The National Park Service’s Cultural Resource Office and Climate Change Response Program are currently supporting a project to develop a toolkit based on this more human-centered and narrative approach. Villano and I are working with Nichole McHenry, NPS Diversity and Inclusion Program Manager, to test and expand our preliminary ideas with a small range of parks and then, by early 2022, present a tool for supporting national parks and other sites with expanded strategies for interpreting climate change and inspiring action.
We believe that climate change interpretation is an important next step in the role of historic places as both reflections of—and shapers of—societal values, and as inspirations to action. As heritage pioneer Tilden Freeman wrote in 1957, “the chief aim of interpretation is not instruction, but provocation.” The narratives we craft can reveal histories of loss and resilience, deepen understanding of and connections to places that will undergo dramatic changes, and reinforce the importance of understanding legacies of environmental injustice in addressing the effects of our climate emergency.
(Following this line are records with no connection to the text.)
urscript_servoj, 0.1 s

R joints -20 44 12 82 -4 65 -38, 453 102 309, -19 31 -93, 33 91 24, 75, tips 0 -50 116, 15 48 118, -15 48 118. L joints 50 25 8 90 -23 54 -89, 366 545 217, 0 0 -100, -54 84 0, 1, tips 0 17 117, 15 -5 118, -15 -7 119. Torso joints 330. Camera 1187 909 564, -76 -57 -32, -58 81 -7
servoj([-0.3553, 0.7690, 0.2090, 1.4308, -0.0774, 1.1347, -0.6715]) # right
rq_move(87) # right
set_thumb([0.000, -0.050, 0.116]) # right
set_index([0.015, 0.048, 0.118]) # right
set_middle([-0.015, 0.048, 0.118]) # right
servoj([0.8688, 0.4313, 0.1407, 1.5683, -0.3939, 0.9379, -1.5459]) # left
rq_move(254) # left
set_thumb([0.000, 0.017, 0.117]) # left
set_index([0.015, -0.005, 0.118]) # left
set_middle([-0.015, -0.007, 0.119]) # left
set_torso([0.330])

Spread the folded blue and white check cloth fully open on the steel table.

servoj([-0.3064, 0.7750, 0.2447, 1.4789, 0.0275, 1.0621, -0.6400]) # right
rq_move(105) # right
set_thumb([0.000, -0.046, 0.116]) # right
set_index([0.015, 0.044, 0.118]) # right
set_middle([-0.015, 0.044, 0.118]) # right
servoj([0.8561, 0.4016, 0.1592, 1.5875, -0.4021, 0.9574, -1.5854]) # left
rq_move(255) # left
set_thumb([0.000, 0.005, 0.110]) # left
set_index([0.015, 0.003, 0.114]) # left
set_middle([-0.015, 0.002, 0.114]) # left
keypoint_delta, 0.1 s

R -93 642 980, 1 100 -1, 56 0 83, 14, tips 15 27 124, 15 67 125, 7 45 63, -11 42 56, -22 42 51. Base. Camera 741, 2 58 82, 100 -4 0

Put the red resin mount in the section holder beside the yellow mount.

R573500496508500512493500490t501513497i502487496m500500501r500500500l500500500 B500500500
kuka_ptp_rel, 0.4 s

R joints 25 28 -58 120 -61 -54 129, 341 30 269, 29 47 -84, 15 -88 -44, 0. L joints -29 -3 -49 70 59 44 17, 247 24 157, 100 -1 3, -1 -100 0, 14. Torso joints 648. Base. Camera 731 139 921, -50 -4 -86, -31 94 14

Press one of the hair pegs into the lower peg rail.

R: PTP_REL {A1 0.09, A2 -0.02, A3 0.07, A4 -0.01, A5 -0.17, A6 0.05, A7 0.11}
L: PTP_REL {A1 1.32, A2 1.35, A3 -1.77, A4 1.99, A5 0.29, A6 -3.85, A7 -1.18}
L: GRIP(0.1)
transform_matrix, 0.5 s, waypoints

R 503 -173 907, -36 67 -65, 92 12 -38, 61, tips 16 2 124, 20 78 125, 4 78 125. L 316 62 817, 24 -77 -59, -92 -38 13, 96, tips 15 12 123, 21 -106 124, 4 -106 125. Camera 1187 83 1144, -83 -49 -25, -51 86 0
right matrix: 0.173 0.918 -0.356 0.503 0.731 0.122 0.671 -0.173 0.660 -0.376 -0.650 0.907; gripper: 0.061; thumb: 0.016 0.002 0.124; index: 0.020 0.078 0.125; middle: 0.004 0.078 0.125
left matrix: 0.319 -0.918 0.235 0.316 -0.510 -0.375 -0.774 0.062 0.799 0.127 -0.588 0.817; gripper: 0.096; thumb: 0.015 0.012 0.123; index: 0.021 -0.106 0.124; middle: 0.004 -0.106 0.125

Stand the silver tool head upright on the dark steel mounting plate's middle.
In addition to making the historic roots of climate change clear, we can provide examples when society reorganized to face immense challenges. Narratives like these can allow visitors and community members to envision their own roles in addressing our climate emergency with the knowledge, urgency, and hope required.
~Donna Graves is an independent public historian/urban planner based in Berkeley, CA. She develops interdisciplinary projects emphasizing social justice and sense of place—and now the importance of mobilizing around the climate emergency. Her recent essays have appeared in The Public Historian, Change Over Time, and Columbia University’s Issues in Preservation Policy series.